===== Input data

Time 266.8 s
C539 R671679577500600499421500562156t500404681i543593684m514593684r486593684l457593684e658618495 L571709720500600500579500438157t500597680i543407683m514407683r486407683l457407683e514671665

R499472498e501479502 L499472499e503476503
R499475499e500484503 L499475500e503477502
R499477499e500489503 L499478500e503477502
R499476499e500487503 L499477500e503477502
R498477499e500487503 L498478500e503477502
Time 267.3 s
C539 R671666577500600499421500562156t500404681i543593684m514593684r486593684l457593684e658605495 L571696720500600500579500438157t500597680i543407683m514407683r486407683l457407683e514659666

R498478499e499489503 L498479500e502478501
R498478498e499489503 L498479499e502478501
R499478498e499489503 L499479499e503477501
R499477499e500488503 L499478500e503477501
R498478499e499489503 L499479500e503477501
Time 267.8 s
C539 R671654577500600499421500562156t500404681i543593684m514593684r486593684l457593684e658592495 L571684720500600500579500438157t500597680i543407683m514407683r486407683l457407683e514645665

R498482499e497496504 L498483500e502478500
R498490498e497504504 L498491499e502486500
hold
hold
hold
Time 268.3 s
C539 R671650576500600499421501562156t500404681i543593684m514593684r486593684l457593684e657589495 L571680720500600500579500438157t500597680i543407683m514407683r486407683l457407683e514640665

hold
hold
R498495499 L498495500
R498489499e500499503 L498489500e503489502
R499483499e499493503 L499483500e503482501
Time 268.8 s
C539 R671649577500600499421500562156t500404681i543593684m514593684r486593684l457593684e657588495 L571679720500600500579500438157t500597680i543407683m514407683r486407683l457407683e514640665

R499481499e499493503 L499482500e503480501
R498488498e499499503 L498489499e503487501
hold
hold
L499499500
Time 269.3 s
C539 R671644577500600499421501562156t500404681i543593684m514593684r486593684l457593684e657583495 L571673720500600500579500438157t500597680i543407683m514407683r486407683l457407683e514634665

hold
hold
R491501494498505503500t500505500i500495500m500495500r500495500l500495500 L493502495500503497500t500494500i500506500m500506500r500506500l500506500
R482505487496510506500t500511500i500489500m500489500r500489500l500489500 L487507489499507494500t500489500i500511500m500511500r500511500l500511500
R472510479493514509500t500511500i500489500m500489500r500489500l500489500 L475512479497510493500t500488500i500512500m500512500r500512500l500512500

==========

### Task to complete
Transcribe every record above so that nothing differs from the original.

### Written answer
Time 266.8 s
C539 R671679577500600499421500562156t500404681i543593684m514593684r486593684l457593684e658618495 L571709720500600500579500438157t500597680i543407683m514407683r486407683l457407683e514671665

R499472498e501479502 L499472499e503476503
R499475499e500484503 L499475500e503477502
R499477499e500489503 L499478500e503477502
R499476499e500487503 L499477500e503477502
R498477499e500487503 L498478500e503477502
Time 267.3 s
C539 R671666577500600499421500562156t500404681i543593684m514593684r486593684l457593684e658605495 L571696720500600500579500438157t500597680i543407683m514407683r486407683l457407683e514659666

R498478499e499489503 L498479500e502478501
R498478498e499489503 L498479499e502478501
R499478498e499489503 L499479499e503477501
R499477499e500488503 L499478500e503477501
R498478499e499489503 L499479500e503477501
Time 267.8 s
C539 R671654577500600499421500562156t500404681i543593684m514593684r486593684l457593684e658592495 L571684720500600500579500438157t500597680i543407683m514407683r486407683l457407683e514645665

R498482499e497496504 L498483500e502478500
R498490498e497504504 L498491499e502486500
hold
hold
hold
Time 268.3 s
C539 R671650576500600499421501562156t500404681i543593684m514593684r486593684l457593684e657589495 L571680720500600500579500438157t500597680i543407683m514407683r486407683l457407683e514640665

hold
hold
R498495499 L498495500
R498489499e500499503 L498489500e503489502
R499483499e499493503 L499483500e503482501
Time 268.8 s
C539 R671649577500600499421500562156t500404681i543593684m514593684r486593684l457593684e657588495 L571679720500600500579500438157t500597680i543407683m514407683r486407683l457407683e514640665

R499481499e499493503 L499482500e503480501
R498488498e499499503 L498489499e503487501
hold
hold
L499499500
Time 269.3 s
C539 R671644577500600499421501562156t500404681i543593684m514593684r486593684l457593684e657583495 L571673720500600500579500438157t500597680i543407683m514407683r486407683l457407683e514634665

hold
hold
R491501494498505503500t500505500i500495500m500495500r500495500l500495500 L493502495500503497500t500494500i500506500m500506500r500506500l500506500
R482505487496510506500t500511500i500489500m500489500r500489500l500489500 L487507489499507494500t500489500i500511500m500511500r500511500l500511500
R472510479493514509500t500511500i500489500m500489500r500489500l500489500 L475512479497510493500t500488500i500512500m500512500r500512500l500512500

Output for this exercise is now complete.